If pressed, however, I might point to a story that landed in my inbox from the Sacramento Bee on Friday: State GOP faces Prop 1A pickle.
The good news, ostensibly, is that the Republican party is planning to come out against the deceptive initiative on next month's special election ballot that would extend recent tax increases while imposing weak spending curbs on the Legislature. It's a bad measure and nobody should vote for it. In a sense, then, opposing Prop. 1A is the very definition of no brainer.
So why does the state GOP face a Prop. 1A "pickle"? Let the SacBee explain:
The CRP will find itself in a tricky position explaining how it can oppose Proposition 1A after it already gave Gov. Arnold Schwarzenegger $650,000, much of which is going toward the pro-1A effort. Schwarzenegger laid claim to that money in January and February ($1.3 million shows up on the secretary of state's Web site, but the transfers have been double-posted, according to Schwarzenegger campaign spokesman Julie Soderlund).

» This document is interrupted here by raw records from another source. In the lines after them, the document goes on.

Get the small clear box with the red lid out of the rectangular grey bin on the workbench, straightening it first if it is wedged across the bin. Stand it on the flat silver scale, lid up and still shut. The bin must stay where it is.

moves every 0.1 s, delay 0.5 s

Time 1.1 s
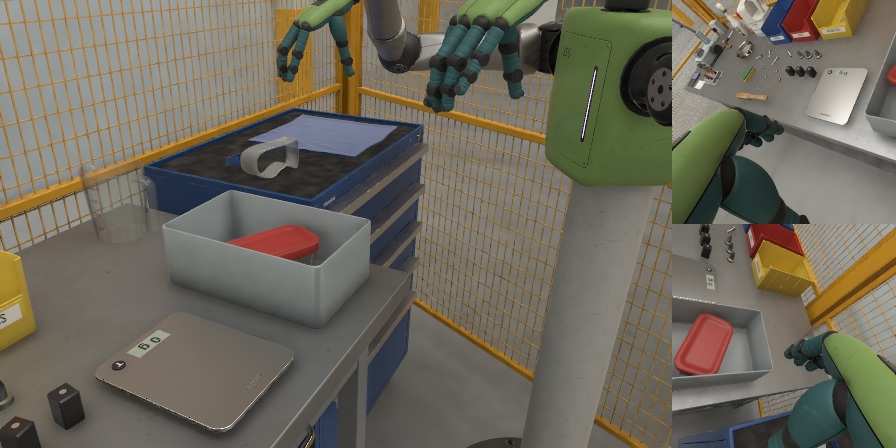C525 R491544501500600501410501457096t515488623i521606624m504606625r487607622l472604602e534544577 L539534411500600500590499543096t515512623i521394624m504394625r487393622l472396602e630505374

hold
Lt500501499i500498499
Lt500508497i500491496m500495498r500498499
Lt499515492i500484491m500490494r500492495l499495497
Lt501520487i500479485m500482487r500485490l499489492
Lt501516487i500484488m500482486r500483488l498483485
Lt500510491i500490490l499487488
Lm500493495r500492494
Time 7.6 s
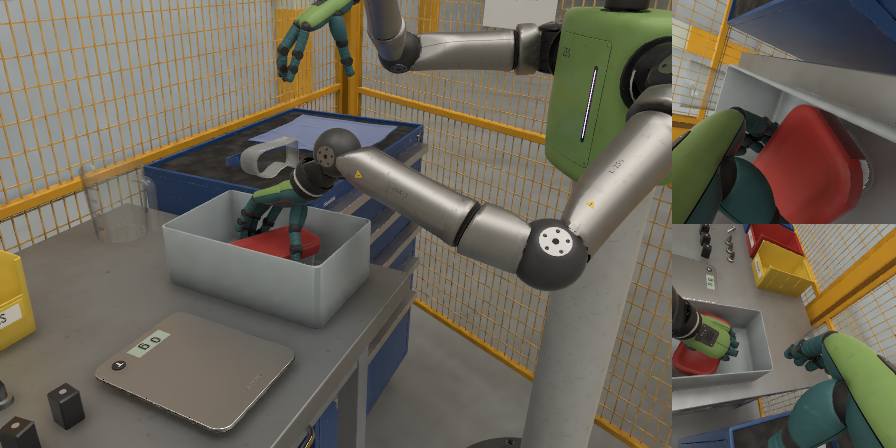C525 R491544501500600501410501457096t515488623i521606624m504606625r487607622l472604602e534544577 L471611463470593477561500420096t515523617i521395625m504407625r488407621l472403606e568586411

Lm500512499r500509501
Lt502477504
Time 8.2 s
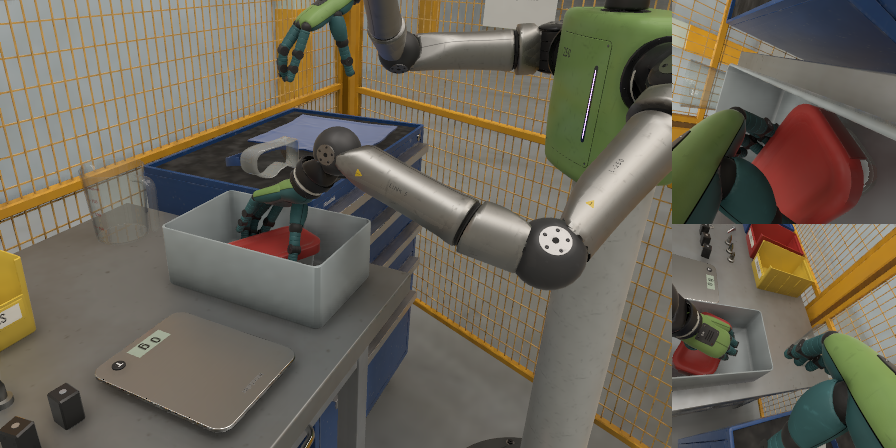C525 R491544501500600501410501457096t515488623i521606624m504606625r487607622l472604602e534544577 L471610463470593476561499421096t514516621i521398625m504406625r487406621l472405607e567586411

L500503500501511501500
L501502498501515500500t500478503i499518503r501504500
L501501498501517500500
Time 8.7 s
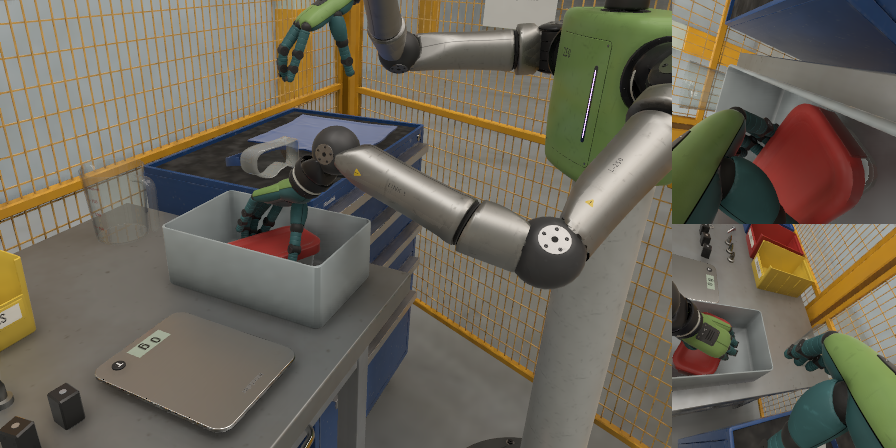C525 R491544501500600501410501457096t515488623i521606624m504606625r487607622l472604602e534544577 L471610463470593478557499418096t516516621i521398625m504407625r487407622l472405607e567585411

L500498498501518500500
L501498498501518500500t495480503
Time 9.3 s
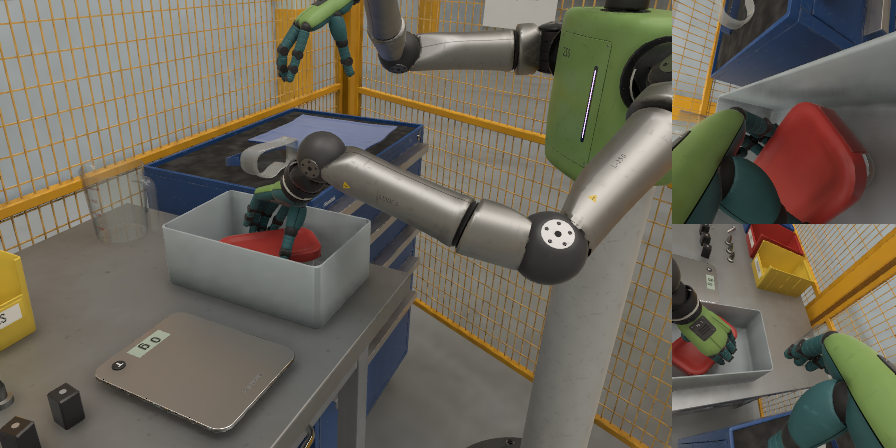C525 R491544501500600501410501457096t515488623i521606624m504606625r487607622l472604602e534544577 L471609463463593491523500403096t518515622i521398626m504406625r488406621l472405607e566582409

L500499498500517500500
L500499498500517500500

CRP spokesman Hector Barajas already faced questions of this sort from Los Angeles talk-show hosts John and Ken on Wednesday, who grilled Barajas on KFI-AM about how his party could give so much money that ended up supporting Proposition 1A. John and Ken held a protest in front of the California Republican Party headquarters in Burbank, largely due to that money transfer.
Barajas later said by phone that the CRP board decided to give Schwarzenegger $650,000 to pay for "the governor's activities, whether it's for conferences, his plane, his travel, other expenses." He said it was not earmarked for any one purpose.

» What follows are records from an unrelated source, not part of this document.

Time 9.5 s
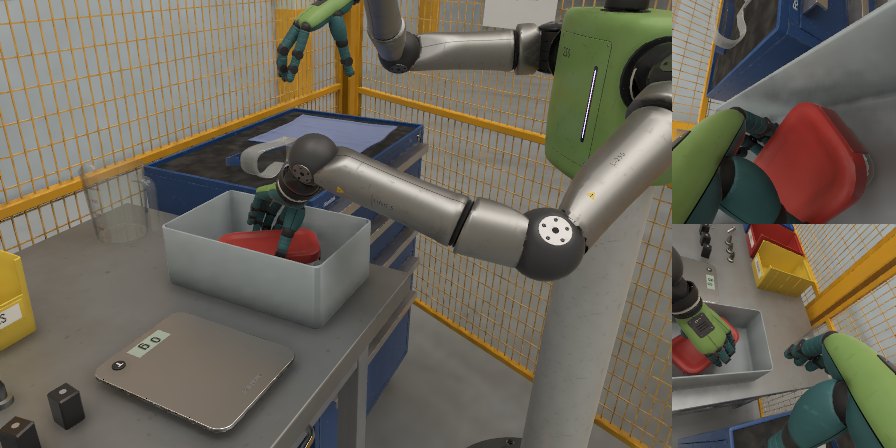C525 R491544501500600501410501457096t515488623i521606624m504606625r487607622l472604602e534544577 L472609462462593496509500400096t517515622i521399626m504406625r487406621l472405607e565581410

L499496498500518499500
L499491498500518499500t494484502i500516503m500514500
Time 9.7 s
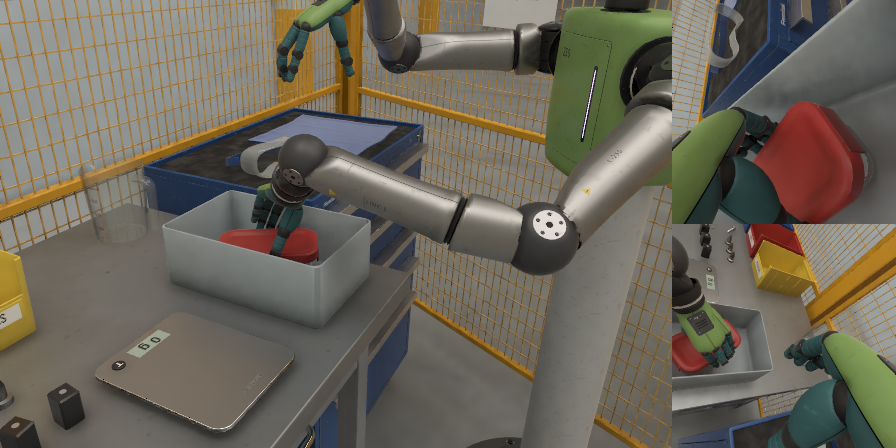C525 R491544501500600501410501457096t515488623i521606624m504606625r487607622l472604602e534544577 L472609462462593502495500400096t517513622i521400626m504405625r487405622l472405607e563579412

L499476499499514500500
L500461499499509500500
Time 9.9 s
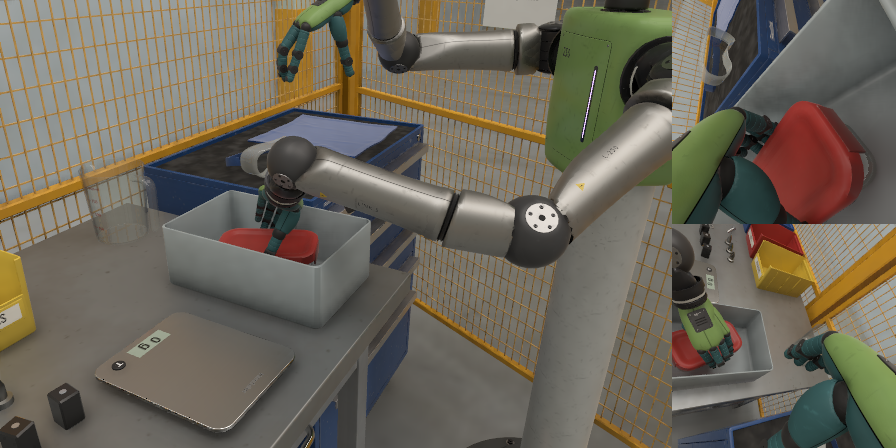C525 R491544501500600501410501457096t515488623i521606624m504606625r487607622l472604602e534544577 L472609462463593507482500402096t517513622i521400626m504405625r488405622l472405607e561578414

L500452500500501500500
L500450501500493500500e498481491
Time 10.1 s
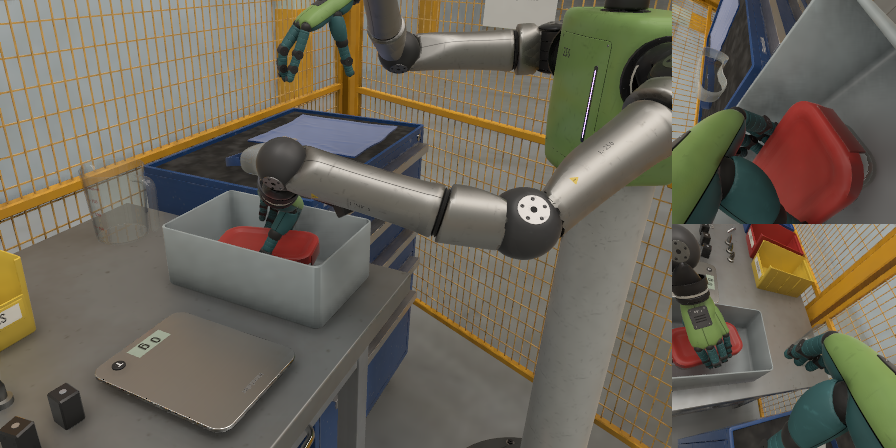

He said the party routinely helps its governors and other elected officials. "Whether an individual is a fundraising machine or not, a partnership is a partnership. If we provide money for the governor so he can go out to conferences or promote his agenda, that's the function of the party."
Money is fungible. The $650,000 the state GOP gave to Schwarzenegger for "activities" is money he won't have to worry about as he raises funds and campaigns for Prop. 1A. So although it's nice the California Republican establishment is chiming in to oppose a bad ballot initiative, they've given their financial support, even if indirectly.

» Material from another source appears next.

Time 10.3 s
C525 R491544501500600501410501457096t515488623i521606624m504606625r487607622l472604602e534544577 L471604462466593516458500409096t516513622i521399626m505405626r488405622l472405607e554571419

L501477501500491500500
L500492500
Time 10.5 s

Former EBay exec and GOP gubernatorial candidate Meg Whitman came out against Prop. 1A a month ago and urged the party to do the same. Good for her. Unfortunately, she still hasn't gotten around to writing a check to the No on 1A campaign. I hope that's on her to-do list somewhere.
The new Scripps-Howard column surveys yesterday's tea parties and asks if it's time for a new tax revolt.
I posted my thoughts late last night. A condensed version appears in the column. Also in the column, and over at his Philly Weekly lair*, Joel issues his verdict on yesterday's mass demonstration of anti-tax, anti-spending, anti-debt fervor:
Sad to say, but the tea parties were one of the biggest displays of sore loserdom seen in recent U.S. history.
Sore loser: This guy forget to roll over and play dead on January 20.
I'll leave it to Dr. Zaius to unearth bigger displays of "sore loserdom" from the party of who gave us that tireless phrase, "selected, not elected." But for now I wonder what Joel would have these people do?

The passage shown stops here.